Fassin watched the Colonel as she picked her way across the scape of waves. “But can you imagine trying to sneak into Boogeytown with that dogging your every move?” he asked. “Even just for one last night?”

Sal snorted. “The dives and the ceilings are too low.”

Fassin laughed. This is like sex, he thought. Well, like the seduction-scenario thing, like the whole stupid mating dance of will-you-won’t-you, do-you-don’t-you rigmarole. Tempting Sal, leading him on…

He wondered if he’d seemed sufficiently mysterious yet hinted at maybe being available. He needed this man.

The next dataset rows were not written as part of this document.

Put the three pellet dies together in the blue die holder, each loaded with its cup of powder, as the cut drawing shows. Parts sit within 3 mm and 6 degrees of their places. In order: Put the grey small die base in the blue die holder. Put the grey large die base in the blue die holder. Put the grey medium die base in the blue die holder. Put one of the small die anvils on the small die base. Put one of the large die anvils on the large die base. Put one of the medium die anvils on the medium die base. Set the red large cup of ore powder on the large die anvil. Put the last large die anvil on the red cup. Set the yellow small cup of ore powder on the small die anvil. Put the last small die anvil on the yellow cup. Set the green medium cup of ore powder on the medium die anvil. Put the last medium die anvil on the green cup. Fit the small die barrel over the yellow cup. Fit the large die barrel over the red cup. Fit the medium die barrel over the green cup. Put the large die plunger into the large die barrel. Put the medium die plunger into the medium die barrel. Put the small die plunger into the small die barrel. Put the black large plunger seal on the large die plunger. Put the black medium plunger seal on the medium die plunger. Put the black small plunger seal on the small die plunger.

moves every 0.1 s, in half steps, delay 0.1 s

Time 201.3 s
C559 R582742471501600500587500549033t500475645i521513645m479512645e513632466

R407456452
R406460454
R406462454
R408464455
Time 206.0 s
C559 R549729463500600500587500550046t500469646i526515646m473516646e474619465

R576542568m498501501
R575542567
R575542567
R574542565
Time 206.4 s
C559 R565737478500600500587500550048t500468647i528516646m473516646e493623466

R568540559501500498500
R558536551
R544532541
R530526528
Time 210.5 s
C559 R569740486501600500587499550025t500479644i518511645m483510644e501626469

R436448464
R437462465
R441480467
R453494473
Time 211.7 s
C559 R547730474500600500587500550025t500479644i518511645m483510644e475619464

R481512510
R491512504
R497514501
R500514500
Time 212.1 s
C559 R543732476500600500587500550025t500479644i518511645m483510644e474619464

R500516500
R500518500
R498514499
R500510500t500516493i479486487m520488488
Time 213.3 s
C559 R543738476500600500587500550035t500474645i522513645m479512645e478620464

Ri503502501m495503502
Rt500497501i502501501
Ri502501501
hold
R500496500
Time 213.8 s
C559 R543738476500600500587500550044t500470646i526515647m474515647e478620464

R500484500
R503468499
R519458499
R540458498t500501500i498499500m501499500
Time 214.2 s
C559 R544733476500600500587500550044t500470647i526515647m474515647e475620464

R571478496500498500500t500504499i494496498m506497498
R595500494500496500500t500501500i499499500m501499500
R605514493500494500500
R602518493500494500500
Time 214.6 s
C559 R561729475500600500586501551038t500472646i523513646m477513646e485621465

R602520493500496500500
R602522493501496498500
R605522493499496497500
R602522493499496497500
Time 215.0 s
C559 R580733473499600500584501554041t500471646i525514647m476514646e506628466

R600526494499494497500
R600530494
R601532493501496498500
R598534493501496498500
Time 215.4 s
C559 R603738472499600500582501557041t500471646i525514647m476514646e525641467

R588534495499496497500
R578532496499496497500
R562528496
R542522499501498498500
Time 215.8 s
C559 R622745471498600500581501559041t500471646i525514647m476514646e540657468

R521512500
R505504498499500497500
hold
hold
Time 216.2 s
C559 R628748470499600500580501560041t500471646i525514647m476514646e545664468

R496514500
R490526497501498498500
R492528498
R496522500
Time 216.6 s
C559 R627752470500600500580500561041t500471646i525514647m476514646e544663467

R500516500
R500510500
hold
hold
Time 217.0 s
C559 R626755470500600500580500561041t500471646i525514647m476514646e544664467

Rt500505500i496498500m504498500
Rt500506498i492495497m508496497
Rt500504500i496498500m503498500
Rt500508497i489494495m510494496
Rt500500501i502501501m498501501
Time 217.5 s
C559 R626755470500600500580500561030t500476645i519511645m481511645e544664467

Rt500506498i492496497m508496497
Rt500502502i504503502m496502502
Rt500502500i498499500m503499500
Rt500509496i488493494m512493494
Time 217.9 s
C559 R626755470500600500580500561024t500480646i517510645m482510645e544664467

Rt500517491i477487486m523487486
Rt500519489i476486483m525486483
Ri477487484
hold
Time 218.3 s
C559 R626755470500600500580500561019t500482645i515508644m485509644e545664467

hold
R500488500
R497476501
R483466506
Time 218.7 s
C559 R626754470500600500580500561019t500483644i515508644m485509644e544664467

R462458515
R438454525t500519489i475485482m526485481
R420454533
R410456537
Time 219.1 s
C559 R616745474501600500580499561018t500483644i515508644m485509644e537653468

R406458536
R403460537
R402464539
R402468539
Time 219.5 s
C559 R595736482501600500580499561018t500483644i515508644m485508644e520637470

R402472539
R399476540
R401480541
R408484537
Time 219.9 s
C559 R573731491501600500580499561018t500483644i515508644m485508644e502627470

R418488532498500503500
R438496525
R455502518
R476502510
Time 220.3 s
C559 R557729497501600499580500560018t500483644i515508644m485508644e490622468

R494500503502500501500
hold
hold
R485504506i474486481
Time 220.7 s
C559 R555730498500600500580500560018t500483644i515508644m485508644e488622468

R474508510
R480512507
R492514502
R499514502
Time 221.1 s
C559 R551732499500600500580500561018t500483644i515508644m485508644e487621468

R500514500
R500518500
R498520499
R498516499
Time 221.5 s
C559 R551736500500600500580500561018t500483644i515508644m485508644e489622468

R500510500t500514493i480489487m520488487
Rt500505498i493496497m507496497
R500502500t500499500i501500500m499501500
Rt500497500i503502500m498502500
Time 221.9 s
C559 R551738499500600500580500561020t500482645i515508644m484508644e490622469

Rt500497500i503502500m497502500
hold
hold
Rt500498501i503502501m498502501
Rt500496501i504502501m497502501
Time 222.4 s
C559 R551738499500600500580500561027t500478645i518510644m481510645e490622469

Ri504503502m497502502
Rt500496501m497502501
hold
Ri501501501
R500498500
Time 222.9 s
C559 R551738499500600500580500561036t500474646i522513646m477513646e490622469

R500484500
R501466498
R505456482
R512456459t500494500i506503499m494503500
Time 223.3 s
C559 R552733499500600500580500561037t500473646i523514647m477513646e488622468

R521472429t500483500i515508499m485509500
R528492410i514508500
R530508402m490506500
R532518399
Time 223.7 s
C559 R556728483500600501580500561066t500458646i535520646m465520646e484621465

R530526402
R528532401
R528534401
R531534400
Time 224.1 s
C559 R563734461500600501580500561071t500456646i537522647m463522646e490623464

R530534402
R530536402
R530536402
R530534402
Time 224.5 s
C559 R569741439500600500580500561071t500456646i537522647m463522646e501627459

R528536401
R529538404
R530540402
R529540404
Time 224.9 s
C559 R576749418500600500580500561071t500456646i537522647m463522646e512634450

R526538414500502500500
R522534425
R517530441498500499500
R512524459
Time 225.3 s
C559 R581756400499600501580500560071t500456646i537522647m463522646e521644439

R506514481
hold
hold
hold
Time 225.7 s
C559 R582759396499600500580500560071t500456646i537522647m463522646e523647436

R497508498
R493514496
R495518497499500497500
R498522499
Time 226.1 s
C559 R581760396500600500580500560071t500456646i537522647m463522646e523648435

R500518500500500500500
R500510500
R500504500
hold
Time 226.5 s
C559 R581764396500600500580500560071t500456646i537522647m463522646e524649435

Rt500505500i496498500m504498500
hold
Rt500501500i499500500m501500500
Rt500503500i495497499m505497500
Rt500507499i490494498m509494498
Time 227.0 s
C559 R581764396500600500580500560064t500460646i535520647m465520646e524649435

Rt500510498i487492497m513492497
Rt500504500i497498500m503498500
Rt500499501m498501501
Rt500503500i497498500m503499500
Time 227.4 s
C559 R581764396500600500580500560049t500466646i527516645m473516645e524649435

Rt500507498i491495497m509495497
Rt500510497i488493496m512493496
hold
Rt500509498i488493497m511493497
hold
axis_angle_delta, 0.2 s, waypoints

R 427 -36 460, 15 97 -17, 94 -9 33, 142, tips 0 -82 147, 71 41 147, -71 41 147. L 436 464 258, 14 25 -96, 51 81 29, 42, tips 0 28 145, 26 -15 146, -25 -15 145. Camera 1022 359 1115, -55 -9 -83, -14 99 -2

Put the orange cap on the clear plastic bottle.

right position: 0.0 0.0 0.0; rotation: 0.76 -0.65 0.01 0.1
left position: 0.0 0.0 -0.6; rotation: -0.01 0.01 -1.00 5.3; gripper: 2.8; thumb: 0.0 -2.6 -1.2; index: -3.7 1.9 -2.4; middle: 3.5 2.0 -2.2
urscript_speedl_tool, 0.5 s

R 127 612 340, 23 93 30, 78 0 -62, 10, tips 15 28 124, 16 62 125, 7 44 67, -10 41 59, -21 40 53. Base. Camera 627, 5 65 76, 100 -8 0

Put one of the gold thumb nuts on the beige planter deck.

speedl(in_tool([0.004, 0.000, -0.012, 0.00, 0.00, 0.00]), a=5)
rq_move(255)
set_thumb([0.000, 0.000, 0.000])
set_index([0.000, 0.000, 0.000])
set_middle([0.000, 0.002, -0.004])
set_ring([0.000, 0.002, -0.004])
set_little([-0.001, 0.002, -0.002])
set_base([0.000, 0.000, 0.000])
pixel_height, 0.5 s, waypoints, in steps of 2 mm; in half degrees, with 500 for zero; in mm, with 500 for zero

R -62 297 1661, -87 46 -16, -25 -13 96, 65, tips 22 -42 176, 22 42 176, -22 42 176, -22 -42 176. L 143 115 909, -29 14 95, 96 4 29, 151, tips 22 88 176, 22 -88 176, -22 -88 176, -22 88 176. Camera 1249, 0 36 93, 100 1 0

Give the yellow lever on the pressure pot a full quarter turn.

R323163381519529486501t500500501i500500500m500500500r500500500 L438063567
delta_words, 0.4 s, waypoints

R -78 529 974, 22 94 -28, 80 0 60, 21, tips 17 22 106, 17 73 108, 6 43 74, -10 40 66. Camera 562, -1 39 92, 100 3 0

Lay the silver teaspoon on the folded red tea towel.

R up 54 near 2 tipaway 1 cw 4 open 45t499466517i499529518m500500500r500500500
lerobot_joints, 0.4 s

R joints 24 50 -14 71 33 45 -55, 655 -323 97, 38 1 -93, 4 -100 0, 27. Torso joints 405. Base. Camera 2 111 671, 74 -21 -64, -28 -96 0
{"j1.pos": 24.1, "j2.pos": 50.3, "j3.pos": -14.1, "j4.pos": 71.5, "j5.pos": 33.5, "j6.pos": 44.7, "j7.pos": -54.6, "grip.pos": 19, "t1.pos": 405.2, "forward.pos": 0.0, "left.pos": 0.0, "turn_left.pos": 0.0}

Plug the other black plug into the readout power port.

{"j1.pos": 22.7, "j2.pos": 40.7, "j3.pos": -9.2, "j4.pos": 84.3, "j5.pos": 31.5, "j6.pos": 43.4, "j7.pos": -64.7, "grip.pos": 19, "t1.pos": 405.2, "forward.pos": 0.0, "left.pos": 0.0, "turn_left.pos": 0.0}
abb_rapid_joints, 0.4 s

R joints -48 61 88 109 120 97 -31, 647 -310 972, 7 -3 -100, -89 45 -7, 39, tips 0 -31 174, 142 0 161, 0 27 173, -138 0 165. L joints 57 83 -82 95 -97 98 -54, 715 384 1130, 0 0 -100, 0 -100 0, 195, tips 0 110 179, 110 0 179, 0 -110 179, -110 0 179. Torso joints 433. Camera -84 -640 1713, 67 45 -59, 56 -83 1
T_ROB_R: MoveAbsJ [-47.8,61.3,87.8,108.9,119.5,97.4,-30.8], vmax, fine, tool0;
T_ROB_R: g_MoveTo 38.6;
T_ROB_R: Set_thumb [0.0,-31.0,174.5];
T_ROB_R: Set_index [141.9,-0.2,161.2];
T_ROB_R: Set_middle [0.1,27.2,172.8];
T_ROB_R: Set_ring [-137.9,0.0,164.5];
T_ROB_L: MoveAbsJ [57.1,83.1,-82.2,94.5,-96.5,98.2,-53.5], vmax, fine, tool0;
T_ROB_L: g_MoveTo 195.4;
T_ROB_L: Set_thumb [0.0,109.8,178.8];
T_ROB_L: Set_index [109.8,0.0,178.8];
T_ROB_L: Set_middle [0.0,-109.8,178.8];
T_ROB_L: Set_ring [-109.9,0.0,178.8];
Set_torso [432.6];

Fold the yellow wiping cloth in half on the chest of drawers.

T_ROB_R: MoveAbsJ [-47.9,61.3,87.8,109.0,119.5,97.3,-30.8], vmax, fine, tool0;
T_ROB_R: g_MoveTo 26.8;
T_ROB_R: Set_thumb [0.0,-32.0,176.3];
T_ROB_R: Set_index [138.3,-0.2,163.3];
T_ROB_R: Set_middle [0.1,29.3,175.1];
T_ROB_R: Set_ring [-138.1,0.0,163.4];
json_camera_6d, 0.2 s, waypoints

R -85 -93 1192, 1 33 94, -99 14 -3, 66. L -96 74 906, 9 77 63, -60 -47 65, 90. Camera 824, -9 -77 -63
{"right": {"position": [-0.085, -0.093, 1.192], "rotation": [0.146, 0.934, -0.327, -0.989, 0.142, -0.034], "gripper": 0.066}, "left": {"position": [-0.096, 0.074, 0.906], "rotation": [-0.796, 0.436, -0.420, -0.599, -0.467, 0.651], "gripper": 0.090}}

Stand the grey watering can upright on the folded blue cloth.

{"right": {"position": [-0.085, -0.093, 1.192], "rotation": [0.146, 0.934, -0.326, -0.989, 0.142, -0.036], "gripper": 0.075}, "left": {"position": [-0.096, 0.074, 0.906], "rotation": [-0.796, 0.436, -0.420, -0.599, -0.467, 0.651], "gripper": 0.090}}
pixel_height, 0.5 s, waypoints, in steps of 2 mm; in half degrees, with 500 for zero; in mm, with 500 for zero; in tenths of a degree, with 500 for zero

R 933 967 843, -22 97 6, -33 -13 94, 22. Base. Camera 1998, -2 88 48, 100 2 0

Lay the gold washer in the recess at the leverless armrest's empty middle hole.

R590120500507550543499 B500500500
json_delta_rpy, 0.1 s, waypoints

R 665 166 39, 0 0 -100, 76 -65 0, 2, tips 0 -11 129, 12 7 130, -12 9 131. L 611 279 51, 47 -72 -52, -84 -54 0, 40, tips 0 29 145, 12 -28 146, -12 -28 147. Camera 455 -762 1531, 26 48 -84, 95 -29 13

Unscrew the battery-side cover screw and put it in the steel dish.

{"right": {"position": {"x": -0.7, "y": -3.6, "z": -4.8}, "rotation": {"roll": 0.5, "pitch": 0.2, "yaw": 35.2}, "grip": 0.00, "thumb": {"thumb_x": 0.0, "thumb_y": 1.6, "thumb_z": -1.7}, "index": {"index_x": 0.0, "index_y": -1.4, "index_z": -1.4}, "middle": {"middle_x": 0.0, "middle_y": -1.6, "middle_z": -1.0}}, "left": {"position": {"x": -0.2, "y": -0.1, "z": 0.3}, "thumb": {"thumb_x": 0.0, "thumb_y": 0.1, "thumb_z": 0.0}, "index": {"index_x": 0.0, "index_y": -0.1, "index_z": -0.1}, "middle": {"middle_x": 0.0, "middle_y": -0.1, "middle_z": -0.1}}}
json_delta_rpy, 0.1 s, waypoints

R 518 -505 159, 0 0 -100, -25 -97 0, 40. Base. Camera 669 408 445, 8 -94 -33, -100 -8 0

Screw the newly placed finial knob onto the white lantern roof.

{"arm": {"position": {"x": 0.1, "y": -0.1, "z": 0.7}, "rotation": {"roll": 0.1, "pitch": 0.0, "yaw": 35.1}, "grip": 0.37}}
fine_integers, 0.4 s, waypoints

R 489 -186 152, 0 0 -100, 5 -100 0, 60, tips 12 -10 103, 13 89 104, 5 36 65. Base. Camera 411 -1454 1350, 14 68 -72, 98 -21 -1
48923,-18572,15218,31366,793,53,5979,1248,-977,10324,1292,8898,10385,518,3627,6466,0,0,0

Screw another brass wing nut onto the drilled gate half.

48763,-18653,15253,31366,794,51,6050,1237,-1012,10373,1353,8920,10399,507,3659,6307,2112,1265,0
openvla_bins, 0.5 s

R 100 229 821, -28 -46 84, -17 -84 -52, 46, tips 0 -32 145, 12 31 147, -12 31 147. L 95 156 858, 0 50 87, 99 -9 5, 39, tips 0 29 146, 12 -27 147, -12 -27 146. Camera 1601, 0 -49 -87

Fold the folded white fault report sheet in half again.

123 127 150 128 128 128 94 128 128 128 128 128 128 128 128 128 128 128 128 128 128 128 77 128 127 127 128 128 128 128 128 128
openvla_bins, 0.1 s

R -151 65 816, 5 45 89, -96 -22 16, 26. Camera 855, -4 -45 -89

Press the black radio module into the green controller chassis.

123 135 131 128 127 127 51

Dinner with Sal, his wife, their concubines and some business associates, including — amongst the latter — a whule, a jajuejein and a quaup. The talk was of new attacks on distant outposts, martial law, delays in comms, restrictions in travel and who would gain and who would lose from the new Emergency (nobody on any of the couches seemed to anticipate losing more than a few trivial freedoms for a while). Colonel Hatherence sat silent in one corner, needing no external sustenance, thank you, but happy, indeed honoured, to be there while they consumed nourishment, communicated conversationally and intercoursed socially while she continued her studies (much-needed!), screening up on Nasqueron and its famous Dwellers.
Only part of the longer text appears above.